Témoignages culturels et archéologiques biaisés
Freund met en avant des sites comme la synagogue de Sidon ou le tombeau de Sophonie à Jabal Safi pour justifier une continuité historique juive dans la région. Si ces sites témoignent d’une présence juive ancienne, ils ne prouvent pas pour autant une souveraineté continue ou exclusive sur ces terres.

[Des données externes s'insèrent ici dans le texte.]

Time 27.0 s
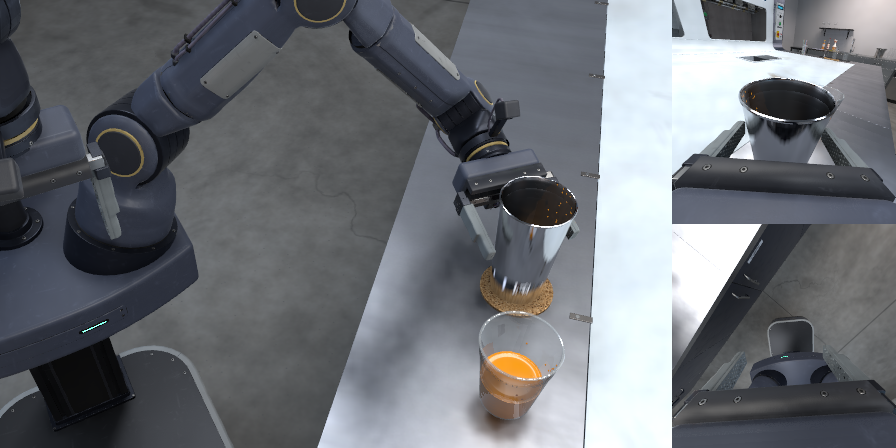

De plus, l’auteur omet délibérément d’évoquer les monuments phéniciens, comme le port antique de Tyr, qui sont des preuves tangibles de la civilisation indépendante de cette région, d’autant plus que Tyr est à l’origine de l’empire Carthaginois qui était le principal adversaire même de Rome. Un tel oubli interroge donc sur cette finalité. Ces omissions reflètent une volonté de réécrire l’histoire au profit d’une vision nationaliste expansionniste israélienne.
La frontière coloniale : un prétexte pour réviser l’histoire
Freund critique également la frontière actuelle entre Israël et le Liban, qu’il considère comme une division artificielle imposée par l’accord Sykes-Picot de 1916. Bien que cette critique soit valide dans le contexte des impacts du colonialisme, Freund l’utilise pour justifier un retour à une supposée « continuité biblique ».
Cependant, il ne tient pas compte des dynamiques historiques complexes avant l’intervention européenne, où les populations locales, y compris les Phéniciens, interagissaient en tant qu’acteurs indépendants, et non comme des extensions d’Israël ou d’autres entités.
Entre histoire et manipulation politique
Freund instrumentalise l’histoire pour promouvoir une vision expansionniste et messianique du sionisme. En effaçant des identités distinctes, comme celle des Phéniciens, et en utilisant des récits bibliques pour légitimer des revendications territoriales, il alimente un discours qui pourrait avoir des conséquences déstabilisantes sur le plan géopolitique.
Cette approche pose une question centrale : dans quelle mesure peut-on utiliser des récits historiques, souvent interprétatifs, pour justifier des politiques modernes ? Dans un Moyen-Orient déjà marqué par des tensions ethniques et religieuses, un tel discours risque d’aggraver les divisions et de compromettre les efforts de paix.